Ask a Young Clergy Woman – Making Friends


Post Author: Askie


Dear Askie,

Girls in Snow Askie Jan 2014How do we make friends as YCW?  Growing up, I made friends at church and school.  Now, I keep hearing that you can’t / shouldn’t be friends with parishioners, but I’m not meeting many people outside of my congregation.  I know I’m a better pastor when I have friends outside of my church, but how do I meet them?  Help!

Feeling Lonely.

Dear Feeling Lonely,

This is a great question!  Having friends outside of work is something all people should think about, not just pastors.  Now, there are some who will passionately disagree with the statement that you can’t/shouldn’t be friends with members of your congregation.  Askie has found that it is possible, and even life giving, if everyone has good, clear boundaries.  These can be tricky waters to navigate, and (in my humble opinion) these friendships can be good, but only if you have other friendships as well.  One or two particular church families should not be the entirety of your social life.  In traditions where the pastor/minister/priest moves frequently, making friends with church members may be a little easier as there is no expectation of you staying forever.

So, where else do we go to make friends?  What are your hobbies?  Askie knows a knitter who found a knitting group at the local yarn shop.  Do you enjoy photography, sewing, cooking, painting, or writing?  Perhaps going back to school is the answer!  Shops may offer classes or workshops that will enable you to grow your skill set as well as make new friends.  Be willing to try different experiences, and go back – if at first you don’t succeed…..

Do you have kids?  Their schools may be the answer.  You don’t have to go back and sit in the classroom, but can make friends with the parents of their friends.  If you can, chaperone the fieldtrips or attend the class parties and make it a point to interact with the other grownups.  The mom you shyly said hello to on the first day of kindergarten may end up being your BFF that you sob with at high school graduation.  No kids?  Do you have significant other?  If so, attend his or her work functions with joy rather than dread.  A glass of wine may lead to good conversation with Jean from accounting about your mutual love of Hoarders or Say Yes to the Dress.

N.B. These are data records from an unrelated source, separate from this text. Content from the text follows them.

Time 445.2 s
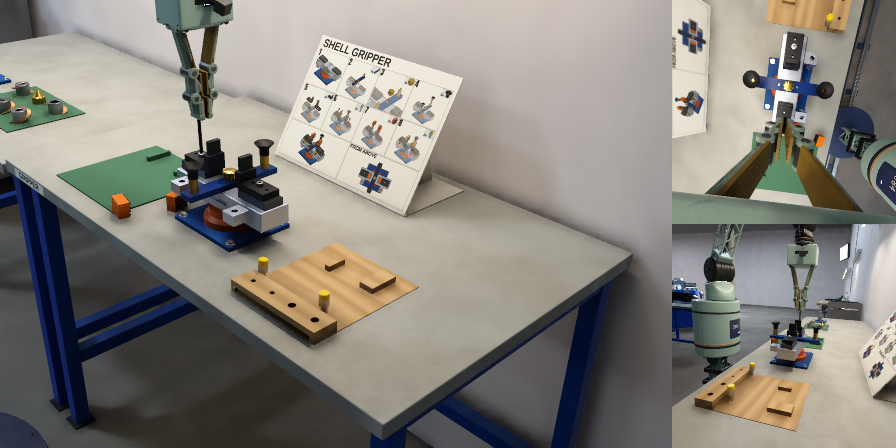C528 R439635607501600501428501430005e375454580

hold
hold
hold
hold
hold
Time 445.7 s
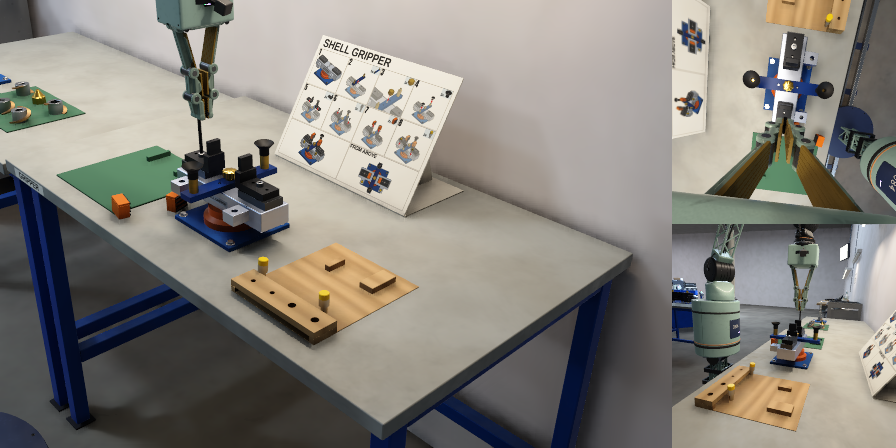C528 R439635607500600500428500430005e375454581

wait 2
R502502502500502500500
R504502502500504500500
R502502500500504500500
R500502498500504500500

Civic clubs may be another place to make friends with mutual interests.  The Junior League, Rotary, Kiwanas, etc. might be a good place where you can serve outside the church and meet people.  Volunteering in general (without the meetings!) may be a great way to find new friends.  Spend a morning planting trees or walking dogs.  Often, the local newspaper will have a list of community events where you can find opportunities.

If you live in a rural place where everyone in town is almost a church member, related to a church member, or is best friends with a church member, it may be important for you to plan time to drive to the nearest city.  Sometimes that can add a lot of time and energy, but it can often be worth it to discover an awesome drum circle or meditation group or speed dating group that is far removed from your small town and the constant pressure of living in the fish bowl of public life.  Also, if you live in rural place, virtual friendships can become especially important.

Don’t forget online friends!  While it’s not the same as movie night, many a YCW has made lifelong friends through the Young Clergy Women Project.  Make friends on the boards, PM someone if they say something that you agree with or want to talk more about.  Come to the conference – Askie went one year not knowing a soul and met some really great people she now considers friends. (For more info click here.  Registration opens on January 15, 2014.) 

This year, the Project is also helping you meet new people near you!  The week of Feb. 16-22 is regional meet up week.  All across the country YCW’s will gather for a meal to meet one another and share the joys and challenges of being a YCW.  If you are feeling really brave, host a meal in your area – pick a date, time, and restaurant (you don’t have to invite people over to see your house!) and make the reservation.*  We will be coordinating on the Facebook page, and publishing a list of meet-ups soon.

Above all, be brave and willing to try something new.  Making new friends is harder as we get older, and I am proud of you for reaching out!

* If you would like to host a meet-up please contact: Julie Jensen at Julie(dot)jensen (at) gmail (dot) com or Phyl Stutzman at phylstutzman (at) gmail  (dot) com.  A list of meetups will be published in early February.

Photo by Ian Aberle, http://www.flickr.com/photos/ianaberle/4354009553/, Accessed January 1, 2014, Used by Creative Common License.


2 replies
  1. Krista
    Krista says:

    Great article!! For me, getting involved with Zumba really helped me make friends outside the church! I thought just joining the gym would help. But I found that most people just came, did their workout and left. But getting involved with a class, where the same people come all the time, you get to know the instructor… that really helped! Then I became an instructor myself and met other instructors who I’m now friends with!

    Reply
  2. Becca
    Becca says:

    I wouldn’t know what to do without my Tuesday night pottery class. It’s a small group that I have grown to love and who support me even when I drop an F-bomb on my latest clay catastrophe!